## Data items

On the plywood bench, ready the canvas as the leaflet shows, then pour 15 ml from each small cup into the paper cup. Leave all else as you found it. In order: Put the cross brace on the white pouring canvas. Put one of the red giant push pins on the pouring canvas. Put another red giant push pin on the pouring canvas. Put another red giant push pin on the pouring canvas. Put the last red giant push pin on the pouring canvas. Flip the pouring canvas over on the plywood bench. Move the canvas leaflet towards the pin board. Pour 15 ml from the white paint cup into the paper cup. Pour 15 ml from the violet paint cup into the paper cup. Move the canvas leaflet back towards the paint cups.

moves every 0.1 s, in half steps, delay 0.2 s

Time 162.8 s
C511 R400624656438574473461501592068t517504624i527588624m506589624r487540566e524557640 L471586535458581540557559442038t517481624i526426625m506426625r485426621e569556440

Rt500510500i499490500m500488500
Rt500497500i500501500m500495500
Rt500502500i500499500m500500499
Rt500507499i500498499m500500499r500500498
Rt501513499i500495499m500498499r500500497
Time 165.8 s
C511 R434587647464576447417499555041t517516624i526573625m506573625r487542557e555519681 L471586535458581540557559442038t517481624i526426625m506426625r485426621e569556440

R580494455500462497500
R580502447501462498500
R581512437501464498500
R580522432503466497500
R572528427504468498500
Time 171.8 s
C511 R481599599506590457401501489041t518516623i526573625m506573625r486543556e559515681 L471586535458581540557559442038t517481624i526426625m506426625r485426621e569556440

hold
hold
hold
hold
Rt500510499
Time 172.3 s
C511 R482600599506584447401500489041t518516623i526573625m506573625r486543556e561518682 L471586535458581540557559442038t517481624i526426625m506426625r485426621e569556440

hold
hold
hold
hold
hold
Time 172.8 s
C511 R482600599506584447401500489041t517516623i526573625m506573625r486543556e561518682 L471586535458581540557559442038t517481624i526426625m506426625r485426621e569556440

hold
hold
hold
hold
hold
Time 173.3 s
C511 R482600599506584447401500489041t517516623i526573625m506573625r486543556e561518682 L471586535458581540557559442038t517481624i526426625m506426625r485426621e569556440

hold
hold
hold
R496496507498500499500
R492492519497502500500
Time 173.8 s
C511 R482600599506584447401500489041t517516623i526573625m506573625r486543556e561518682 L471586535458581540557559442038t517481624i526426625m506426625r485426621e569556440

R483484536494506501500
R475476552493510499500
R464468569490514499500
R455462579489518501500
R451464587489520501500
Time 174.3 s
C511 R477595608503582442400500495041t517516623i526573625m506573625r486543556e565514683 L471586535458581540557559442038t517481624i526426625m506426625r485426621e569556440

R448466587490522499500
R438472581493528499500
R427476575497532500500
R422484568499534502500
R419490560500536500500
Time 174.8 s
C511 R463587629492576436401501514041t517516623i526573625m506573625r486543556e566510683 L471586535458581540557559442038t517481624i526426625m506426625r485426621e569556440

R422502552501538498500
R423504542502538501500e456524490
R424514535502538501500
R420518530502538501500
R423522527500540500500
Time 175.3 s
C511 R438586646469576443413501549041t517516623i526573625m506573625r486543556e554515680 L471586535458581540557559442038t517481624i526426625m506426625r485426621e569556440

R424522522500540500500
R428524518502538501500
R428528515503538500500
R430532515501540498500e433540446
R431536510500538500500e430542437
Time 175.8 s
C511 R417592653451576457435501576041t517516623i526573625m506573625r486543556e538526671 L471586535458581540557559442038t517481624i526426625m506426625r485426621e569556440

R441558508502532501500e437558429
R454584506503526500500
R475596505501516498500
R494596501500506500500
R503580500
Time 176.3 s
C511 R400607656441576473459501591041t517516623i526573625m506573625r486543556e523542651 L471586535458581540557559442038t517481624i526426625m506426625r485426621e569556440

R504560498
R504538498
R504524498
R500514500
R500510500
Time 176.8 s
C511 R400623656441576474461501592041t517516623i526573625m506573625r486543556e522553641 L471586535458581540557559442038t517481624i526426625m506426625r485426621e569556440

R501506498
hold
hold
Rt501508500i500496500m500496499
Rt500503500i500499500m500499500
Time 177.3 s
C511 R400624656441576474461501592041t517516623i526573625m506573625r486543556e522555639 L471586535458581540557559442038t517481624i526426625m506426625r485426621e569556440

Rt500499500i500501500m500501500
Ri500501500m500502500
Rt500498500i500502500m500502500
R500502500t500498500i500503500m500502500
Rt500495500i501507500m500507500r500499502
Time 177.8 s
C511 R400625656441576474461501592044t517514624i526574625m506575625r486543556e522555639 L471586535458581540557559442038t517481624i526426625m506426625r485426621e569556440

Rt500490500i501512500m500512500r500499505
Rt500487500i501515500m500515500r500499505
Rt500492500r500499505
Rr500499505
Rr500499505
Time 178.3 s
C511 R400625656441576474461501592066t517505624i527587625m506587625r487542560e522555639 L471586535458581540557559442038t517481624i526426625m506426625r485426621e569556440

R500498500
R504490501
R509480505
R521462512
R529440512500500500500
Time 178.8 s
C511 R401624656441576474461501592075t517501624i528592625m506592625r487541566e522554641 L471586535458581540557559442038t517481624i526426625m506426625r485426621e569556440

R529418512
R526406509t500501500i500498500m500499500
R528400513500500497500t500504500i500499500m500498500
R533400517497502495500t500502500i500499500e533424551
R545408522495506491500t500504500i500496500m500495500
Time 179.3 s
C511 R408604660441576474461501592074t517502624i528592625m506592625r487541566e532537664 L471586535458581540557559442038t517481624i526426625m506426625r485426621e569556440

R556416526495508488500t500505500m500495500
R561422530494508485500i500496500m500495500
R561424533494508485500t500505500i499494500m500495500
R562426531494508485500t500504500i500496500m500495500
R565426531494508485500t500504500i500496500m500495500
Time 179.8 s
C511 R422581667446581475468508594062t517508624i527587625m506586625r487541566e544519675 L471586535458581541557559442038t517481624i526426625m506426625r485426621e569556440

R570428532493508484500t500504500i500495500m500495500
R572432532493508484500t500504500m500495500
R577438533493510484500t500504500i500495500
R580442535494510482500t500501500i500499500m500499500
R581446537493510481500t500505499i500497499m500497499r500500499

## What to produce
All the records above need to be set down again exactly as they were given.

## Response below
On the plywood bench, ready the canvas as the leaflet shows, then pour 15 ml from each small cup into the paper cup. Leave all else as you found it. In order: Put the cross brace on the white pouring canvas. Put one of the red giant push pins on the pouring canvas. Put another red giant push pin on the pouring canvas. Put another red giant push pin on the pouring canvas. Put the last red giant push pin on the pouring canvas. Flip the pouring canvas over on the plywood bench. Move the canvas leaflet towards the pin board. Pour 15 ml from the white paint cup into the paper cup. Pour 15 ml from the violet paint cup into the paper cup. Move the canvas leaflet back towards the paint cups.

moves every 0.1 s, in half steps, delay 0.2 s

Time 162.8 s
C511 R400624656438574473461501592068t517504624i527588624m506589624r487540566e524557640 L471586535458581540557559442038t517481624i526426625m506426625r485426621e569556440

Rt500510500i499490500m500488500
Rt500497500i500501500m500495500
Rt500502500i500499500m500500499
Rt500507499i500498499m500500499r500500498
Rt501513499i500495499m500498499r500500497
Time 165.8 s
C511 R434587647464576447417499555041t517516624i526573625m506573625r487542557e555519681 L471586535458581540557559442038t517481624i526426625m506426625r485426621e569556440

R580494455500462497500
R580502447501462498500
R581512437501464498500
R580522432503466497500
R572528427504468498500
Time 171.8 s
C511 R481599599506590457401501489041t518516623i526573625m506573625r486543556e559515681 L471586535458581540557559442038t517481624i526426625m506426625r485426621e569556440

hold
hold
hold
hold
Rt500510499
Time 172.3 s
C511 R482600599506584447401500489041t518516623i526573625m506573625r486543556e561518682 L471586535458581540557559442038t517481624i526426625m506426625r485426621e569556440

hold
hold
hold
hold
hold
Time 172.8 s
C511 R482600599506584447401500489041t517516623i526573625m506573625r486543556e561518682 L471586535458581540557559442038t517481624i526426625m506426625r485426621e569556440

hold
hold
hold
hold
hold
Time 173.3 s
C511 R482600599506584447401500489041t517516623i526573625m506573625r486543556e561518682 L471586535458581540557559442038t517481624i526426625m506426625r485426621e569556440

hold
hold
hold
R496496507498500499500
R492492519497502500500
Time 173.8 s
C511 R482600599506584447401500489041t517516623i526573625m506573625r486543556e561518682 L471586535458581540557559442038t517481624i526426625m506426625r485426621e569556440

R483484536494506501500
R475476552493510499500
R464468569490514499500
R455462579489518501500
R451464587489520501500
Time 174.3 s
C511 R477595608503582442400500495041t517516623i526573625m506573625r486543556e565514683 L471586535458581540557559442038t517481624i526426625m506426625r485426621e569556440

R448466587490522499500
R438472581493528499500
R427476575497532500500
R422484568499534502500
R419490560500536500500
Time 174.8 s
C511 R463587629492576436401501514041t517516623i526573625m506573625r486543556e566510683 L471586535458581540557559442038t517481624i526426625m506426625r485426621e569556440

R422502552501538498500
R423504542502538501500e456524490
R424514535502538501500
R420518530502538501500
R423522527500540500500
Time 175.3 s
C511 R438586646469576443413501549041t517516623i526573625m506573625r486543556e554515680 L471586535458581540557559442038t517481624i526426625m506426625r485426621e569556440

R424522522500540500500
R428524518502538501500
R428528515503538500500
R430532515501540498500e433540446
R431536510500538500500e430542437
Time 175.8 s
C511 R417592653451576457435501576041t517516623i526573625m506573625r486543556e538526671 L471586535458581540557559442038t517481624i526426625m506426625r485426621e569556440

R441558508502532501500e437558429
R454584506503526500500
R475596505501516498500
R494596501500506500500
R503580500
Time 176.3 s
C511 R400607656441576473459501591041t517516623i526573625m506573625r486543556e523542651 L471586535458581540557559442038t517481624i526426625m506426625r485426621e569556440

R504560498
R504538498
R504524498
R500514500
R500510500
Time 176.8 s
C511 R400623656441576474461501592041t517516623i526573625m506573625r486543556e522553641 L471586535458581540557559442038t517481624i526426625m506426625r485426621e569556440

R501506498
hold
hold
Rt501508500i500496500m500496499
Rt500503500i500499500m500499500
Time 177.3 s
C511 R400624656441576474461501592041t517516623i526573625m506573625r486543556e522555639 L471586535458581540557559442038t517481624i526426625m506426625r485426621e569556440

Rt500499500i500501500m500501500
Ri500501500m500502500
Rt500498500i500502500m500502500
R500502500t500498500i500503500m500502500
Rt500495500i501507500m500507500r500499502
Time 177.8 s
C511 R400625656441576474461501592044t517514624i526574625m506575625r486543556e522555639 L471586535458581540557559442038t517481624i526426625m506426625r485426621e569556440

Rt500490500i501512500m500512500r500499505
Rt500487500i501515500m500515500r500499505
Rt500492500r500499505
Rr500499505
Rr500499505
Time 178.3 s
C511 R400625656441576474461501592066t517505624i527587625m506587625r487542560e522555639 L471586535458581540557559442038t517481624i526426625m506426625r485426621e569556440

R500498500
R504490501
R509480505
R521462512
R529440512500500500500
Time 178.8 s
C511 R401624656441576474461501592075t517501624i528592625m506592625r487541566e522554641 L471586535458581540557559442038t517481624i526426625m506426625r485426621e569556440

R529418512
R526406509t500501500i500498500m500499500
R528400513500500497500t500504500i500499500m500498500
R533400517497502495500t500502500i500499500e533424551
R545408522495506491500t500504500i500496500m500495500
Time 179.3 s
C511 R408604660441576474461501592074t517502624i528592625m506592625r487541566e532537664 L471586535458581540557559442038t517481624i526426625m506426625r485426621e569556440

R556416526495508488500t500505500m500495500
R561422530494508485500i500496500m500495500
R561424533494508485500t500505500i499494500m500495500
R562426531494508485500t500504500i500496500m500495500
R565426531494508485500t500504500i500496500m500495500
Time 179.8 s
C511 R422581667446581475468508594062t517508624i527587625m506586625r487541566e544519675 L471586535458581541557559442038t517481624i526426625m506426625r485426621e569556440

R570428532493508484500t500504500i500495500m500495500
R572432532493508484500t500504500m500495500
R577438533493510484500t500504500i500495500
R580442535494510482500t500501500i500499500m500499500
R581446537493510481500t500505499i500497499m500497499r500500499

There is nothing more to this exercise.